To: longnshort who wrote (41768)3/9/2010 10:40:44 AM
From: DuckTapeSunroof  Respond to of 71588
 
U.S. Hopes Exports Will Help Open Closed Societies

By MARK LANDLER
March 7, 2010
nytimes.com

WASHINGTON — Seeking to exploit the Internet’s potential for prying open closed societies, the Obama administration will permit technology companies to export online services like instant messaging, chat and photo sharing to Iran, Cuba and Sudan, a senior administration official said Sunday.

On Monday, he said, the Treasury Department will issue a general license for the export of free personal Internet services and software geared toward the populations in all three countries, allowing Microsoft, Yahoo and other providers to get around strict export restrictions.
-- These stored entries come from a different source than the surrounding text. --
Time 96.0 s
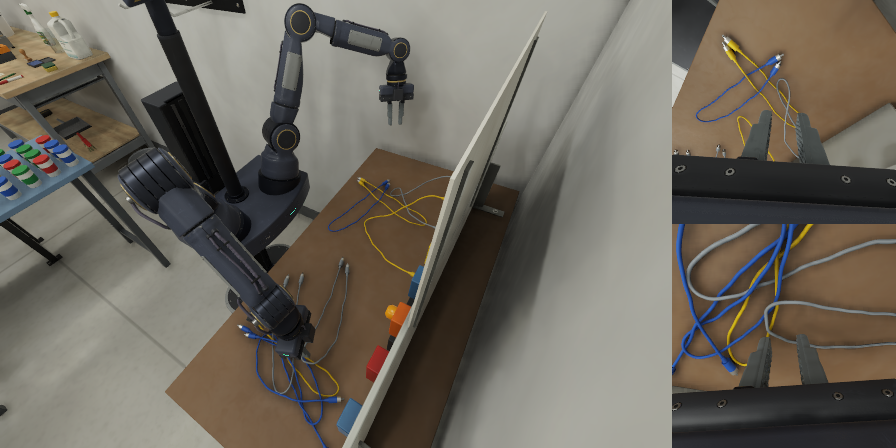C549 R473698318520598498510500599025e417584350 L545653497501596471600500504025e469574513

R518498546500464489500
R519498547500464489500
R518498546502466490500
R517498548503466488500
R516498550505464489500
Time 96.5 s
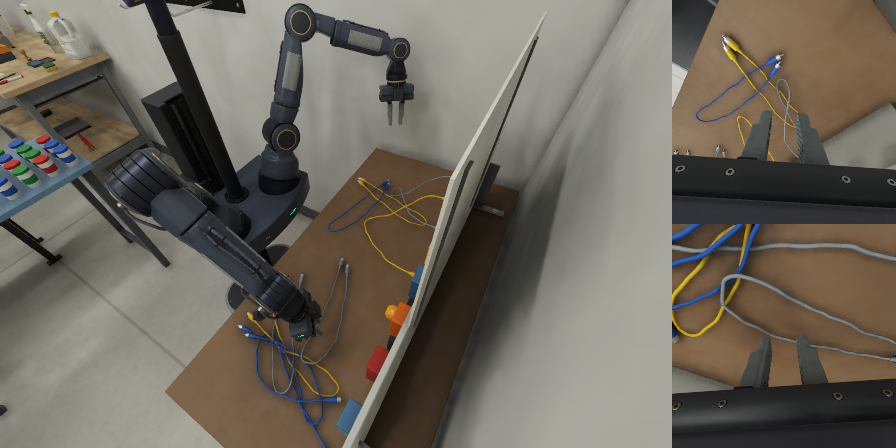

The companies had resisted offering such services for fear of violating existing sanctions. But there have been growing calls in Congress and elsewhere to lift the restrictions, particularly after the postelection protests in Iran illustrated the power of Internet-based services like Facebook and Twitter.

“The more people have access to a range of Internet technology and services, the harder it’s going to be for the Iranian government to clamp down on their speech and free expression,” said the official, who spoke on condition of anonymity because the announcement had not been made yet.
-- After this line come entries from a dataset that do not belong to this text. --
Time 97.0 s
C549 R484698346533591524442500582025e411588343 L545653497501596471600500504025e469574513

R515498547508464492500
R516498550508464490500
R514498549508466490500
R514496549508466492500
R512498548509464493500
The decision, which had been expected, underscores the complexity of dealing with politically repressive governments in the digital age: even as the Obama administration is opening up trade in Internet services to Iran, it is shaping harsh new sanctions that would crack down on Iranian access to financing and technology that could help Iran’s nuclear and missile programs.

Critics have said these sanctions are leaky and ineffective, and some say it makes more sense to spread digital technology, which makes it harder for governments to restrict the flow of information within societies, and to prevent their people from contact with the outside world.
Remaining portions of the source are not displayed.